|icon by Robert Lentz|
First, from the Fordham University website:
Hildegard of Bingen (1098-1179) was a remarkable woman, a "first" in many fields. At a time when few women wrote, Hildegard, known as "Sybil of the Rhine", produced major works of theology and visionary writings. When few women were accorded respect, she was consulted by and advised bishops, popes, and kings. She used the curative powers of natural objects for healing, and wrote treatises about natural history and medicinal uses of plants, animals, trees and stones. She is the first composer whose biography is known. She founded a vibrant convent, where her musical plays were performed. Although not yet canonized, Hildegard has been beatified, and is frequently referred to as St. Hildegard. Revival of interest in this extraordinary woman of the middle ages was initiated by musicologists and historians of science and religion.
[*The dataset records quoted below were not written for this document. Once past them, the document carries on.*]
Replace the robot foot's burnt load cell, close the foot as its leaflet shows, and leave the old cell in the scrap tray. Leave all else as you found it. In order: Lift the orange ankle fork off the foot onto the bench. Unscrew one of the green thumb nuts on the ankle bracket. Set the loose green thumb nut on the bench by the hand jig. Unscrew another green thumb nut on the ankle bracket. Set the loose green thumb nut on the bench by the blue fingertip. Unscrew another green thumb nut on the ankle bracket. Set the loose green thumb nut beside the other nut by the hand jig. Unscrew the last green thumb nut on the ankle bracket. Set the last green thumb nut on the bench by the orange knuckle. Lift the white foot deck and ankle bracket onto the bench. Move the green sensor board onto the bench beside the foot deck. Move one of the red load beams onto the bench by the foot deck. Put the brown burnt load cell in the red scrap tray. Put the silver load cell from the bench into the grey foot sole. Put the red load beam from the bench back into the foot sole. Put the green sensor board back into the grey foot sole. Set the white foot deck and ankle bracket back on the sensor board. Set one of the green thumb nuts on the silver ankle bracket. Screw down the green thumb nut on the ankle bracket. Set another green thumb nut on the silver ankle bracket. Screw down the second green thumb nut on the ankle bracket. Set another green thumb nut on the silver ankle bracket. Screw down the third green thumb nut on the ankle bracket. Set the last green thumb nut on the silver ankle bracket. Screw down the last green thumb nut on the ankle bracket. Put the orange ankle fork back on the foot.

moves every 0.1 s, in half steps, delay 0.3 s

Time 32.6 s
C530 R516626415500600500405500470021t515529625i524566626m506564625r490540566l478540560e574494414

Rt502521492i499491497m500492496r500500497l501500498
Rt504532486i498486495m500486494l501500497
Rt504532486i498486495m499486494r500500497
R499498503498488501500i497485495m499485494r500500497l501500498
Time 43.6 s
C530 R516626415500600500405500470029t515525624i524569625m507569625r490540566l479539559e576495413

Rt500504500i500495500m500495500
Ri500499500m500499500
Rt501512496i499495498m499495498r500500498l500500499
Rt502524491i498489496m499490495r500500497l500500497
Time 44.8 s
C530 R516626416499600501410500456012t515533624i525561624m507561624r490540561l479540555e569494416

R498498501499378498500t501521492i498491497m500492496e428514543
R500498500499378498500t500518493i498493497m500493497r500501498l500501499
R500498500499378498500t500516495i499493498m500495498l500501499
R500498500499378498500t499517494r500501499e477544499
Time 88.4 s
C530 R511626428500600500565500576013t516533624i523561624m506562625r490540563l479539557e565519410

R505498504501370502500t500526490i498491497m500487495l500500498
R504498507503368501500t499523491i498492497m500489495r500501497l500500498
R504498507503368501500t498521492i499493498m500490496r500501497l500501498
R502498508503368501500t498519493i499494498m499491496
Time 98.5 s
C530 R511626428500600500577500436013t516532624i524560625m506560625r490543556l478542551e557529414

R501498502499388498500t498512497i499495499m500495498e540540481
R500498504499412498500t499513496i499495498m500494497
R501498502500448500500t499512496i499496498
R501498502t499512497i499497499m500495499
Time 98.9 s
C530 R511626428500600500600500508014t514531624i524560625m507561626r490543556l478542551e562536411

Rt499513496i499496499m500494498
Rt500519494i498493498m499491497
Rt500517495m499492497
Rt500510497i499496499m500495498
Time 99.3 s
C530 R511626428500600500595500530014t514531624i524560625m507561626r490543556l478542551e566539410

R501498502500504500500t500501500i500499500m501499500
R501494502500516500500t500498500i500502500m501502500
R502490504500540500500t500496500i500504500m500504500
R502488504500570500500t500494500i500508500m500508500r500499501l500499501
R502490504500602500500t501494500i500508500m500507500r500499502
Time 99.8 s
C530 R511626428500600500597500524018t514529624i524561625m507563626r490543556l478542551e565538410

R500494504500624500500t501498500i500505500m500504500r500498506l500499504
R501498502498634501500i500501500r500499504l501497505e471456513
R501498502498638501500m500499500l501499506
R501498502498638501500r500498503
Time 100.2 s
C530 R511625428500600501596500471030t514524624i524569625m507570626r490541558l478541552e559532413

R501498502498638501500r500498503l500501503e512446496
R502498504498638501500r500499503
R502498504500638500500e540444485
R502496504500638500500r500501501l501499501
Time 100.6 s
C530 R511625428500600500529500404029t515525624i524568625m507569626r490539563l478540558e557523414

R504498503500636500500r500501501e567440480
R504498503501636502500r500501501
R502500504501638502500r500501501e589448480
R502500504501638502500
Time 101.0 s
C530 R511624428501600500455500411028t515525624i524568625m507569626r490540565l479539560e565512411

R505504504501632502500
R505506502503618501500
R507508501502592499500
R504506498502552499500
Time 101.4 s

Less fortunately, Hildegard's visions and music had been hijacked by the New Age movement, whose music bears some resemblance to Hildegard's ethereal airs. Her story is important to all students of medieval history and culture and an inspirational account of an irresisible spirit and vibrant intellect overcoming social, physical, cultural, gender barriers to achieve timeless transcendence.
And from Hildegard herself:
Like hairs on the head, mortal man is joined to Jesus Christ, the head of all, but they are full of transgressions and sins because of man's delight in the flesh. But the Church regenerates and purifies these from the unclean stench and filth of sin by penitence and confession, just as hair is cleansed from dew and drops, and as dust is shaken out and cleansed from wool.